L’evoluzione della gamma di smartphone di Cupertino sta per entrare in una nuova fase strategica, segnando un distacco dalle rigide tempistiche commerciali del passato. Mentre l’attenzione del grande pubblico è spesso focalizzata sui modelli autunnali, le ultime analisi di mercato puntano i riflettori su ciò che ci aspetta all’inizio del 2027. Secondo quanto riportato dalla testata specializzata MacRumors.com, che ha diffuso i dettagli di una nota di ricerca stilata dall’analista Jeff Pu di GF Securities, l’azienda californiana sta delineando le specifiche della seconda iterazione del suo dispositivo più sottile. L’atteso iPhone Air 2 dovrebbe infatti fare il suo debutto nel primo trimestre dell’anno, portando con sé un preciso pacchetto di innovazioni tecnologiche mirate a ottimizzare consumi, connettività e resa fotografica.
Prestazioni e connettività al vertice con i nuovi chip proprietari
Il vero motore del futuro smartphone sarà il processore A20 Pro, progettato per compiere un netto salto prestazionale rispetto all’attuale A19 Pro a 3 nanometri. La novità architetturale più rilevante consiste nel passaggio al processo produttivo avanzato a 2 nanometri sviluppato da TSMC, una transizione in grado di garantire non solo un aumento della pura velocità di calcolo, ma soprattutto un’efficienza energetica di gran lunga superiore.
Accanto al chip principale, l’architettura di sistema accoglierà le versioni di seconda generazione dei componenti di rete proprietari. Sotto la scocca troverà posto il nuovo chip N2 per le reti wireless: se l’attuale modulo N1 permette già l’utilizzo di standard come Wi-Fi 7, Bluetooth 6 e Thread migliorando funzionalità chiave come AirDrop e Personal Hotspot, il suo successore promette di innalzare ulteriormente l’affidabilità di questi scambi di dati. Il pacchetto comunicazioni sarà completato dal chip C2 per il 5G, destinato a rimpiazzare il modello C1X, un modem che già oggi Apple descrive come il più efficiente mai montato su un proprio dispositivo.
Comparto fotografico rinnovato e conferme sul display
Sul fronte multimediale e del design, i piani dell’azienda prevedono interventi mirati volti ad arricchire l’esperienza utente senza stravolgere l’estetica di base. Il cambiamento più visibile nella back cover sarà l’introduzione di una seconda fotocamera da 48 megapixel dotata di ottica ultra-grandangolare, che andrà ad affiancare e completare l’attuale lente Fusion, offrendo una maggiore flessibilità negli scatti. Spostandoci sulla parte frontale dello schermo, gli utenti noteranno una Dynamic Island leggermente ridimensionata, pensata per restituire una porzione di pixel utili all’interfaccia.
Nonostante queste novità visive, molte delle caratteristiche vincenti dell’hardware attuale verranno mantenute.

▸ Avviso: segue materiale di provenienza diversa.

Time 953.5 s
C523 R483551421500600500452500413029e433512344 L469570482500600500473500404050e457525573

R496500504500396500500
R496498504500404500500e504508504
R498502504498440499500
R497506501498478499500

Il display continuerà a offrire un’ampia diagonale da 6,5 pollici, un formato ormai consolidato per questa categoria. L’intero sistema potrà contare su una solida memoria RAM da 12 GB, essenziale per gestire i crescenti carichi di lavoro legati all’intelligenza artificiale, mentre per autoscatti e videochiamate resterà in forze la collaudata fotocamera anteriore da 18 megapixel con supporto integrato alla tecnologia Center Stage.
Una finestra di lancio frammentata per i nuovi dispositivi
Queste anticipazioni si inseriscono all’interno di un quadro strategico più ampio, che vede una rimodulazione dell’intero calendario Apple. Il lancio di iPhone Air 2 è previsto per marzo 2027, un mese in cui non arriverà solo, ma sarà affiancato dal modello standard iPhone 18 e da un’inedita e più economica variante battezzata iPhone 18e.
Questa scelta evidenzia la volontà di dividere la presentazione dell’ecosistema mobile in momenti separati. I dispositivi di fascia premium della lineup, ovvero iPhone 18 Pro, iPhone 18 Pro Max e l’innovativo modello pieghevole che le voci identificano come iPhone Ultra, continueranno invece a rispettare la tradizionale finestra di lancio del mese di settembre. Una suddivisione che permetterà all’azienda di distribuire meglio le novità hardware e mantenere alta l’attenzione sul marchio per tutto l’arco dell’anno.